It’s actually remarkable how bad this app is.
It is far and away the worst “smart device” app I have downloaded since such devices arrived earlier this century. It would be comical were it not a component of a larger ~$9k investment. Since it is, however, it’s mostly infuriating, but also worrying that corners were cut in other ways with the final product, which I sit nude in every morning no less. Fingers crossed they fear litigation enough to approach functional safety with more seriousness than they did wireless integration.
The first keyhole into the impending user hellscape is the forced landscape mode, as though it’s a novelty app from 2009, displayed cutely alongside iBeer or perhaps Pocket God on your homescreen.
You cannot see the field you are typing in when logging in. You cannot copy/paste in either of the login fields. Your keychain will not be cued to remember the password for you. The security parameters for password changes, (which you surely will use within the first 24 hours unless “password” is your password), are weak and worrisome.
All of this is a moot point, however, since you cannot actually setup a new sauna and begin to use the app for what is intended (something I cannot begin to imagine). That is unless you go into the advanced settings of your router and manually disable your 5ghz channel…which you actually cannot do on many modern routers (ours for example). You can only hide it, if you’re lucky.

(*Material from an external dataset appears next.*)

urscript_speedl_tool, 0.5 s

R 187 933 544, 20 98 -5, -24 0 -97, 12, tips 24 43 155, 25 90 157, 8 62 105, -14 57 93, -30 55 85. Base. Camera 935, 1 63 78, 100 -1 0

Good news, though, they addressed this issue with an upda—- no this nearly identical app that just slaps “5ghz” onto the end of the name. I stumbled onto this ugly twin with dumb “luck” if you can call it that. Thankfully it fixed everyth— just kidding it doesn’t work either. It relies on Bluetooth for initial connection vs 2.4ghz, and the device is more elusive than Predator on a foggy day when trying to connect.
I’ve chosen to believe that this pair of apps was developed by a lovely blind 15 year old relative of a Jacuzzi™ executive with a passion for coding, who will never have this review read to them. This young, aspiring, fictional developer’s happiness is the only moral justification to the app’s existence.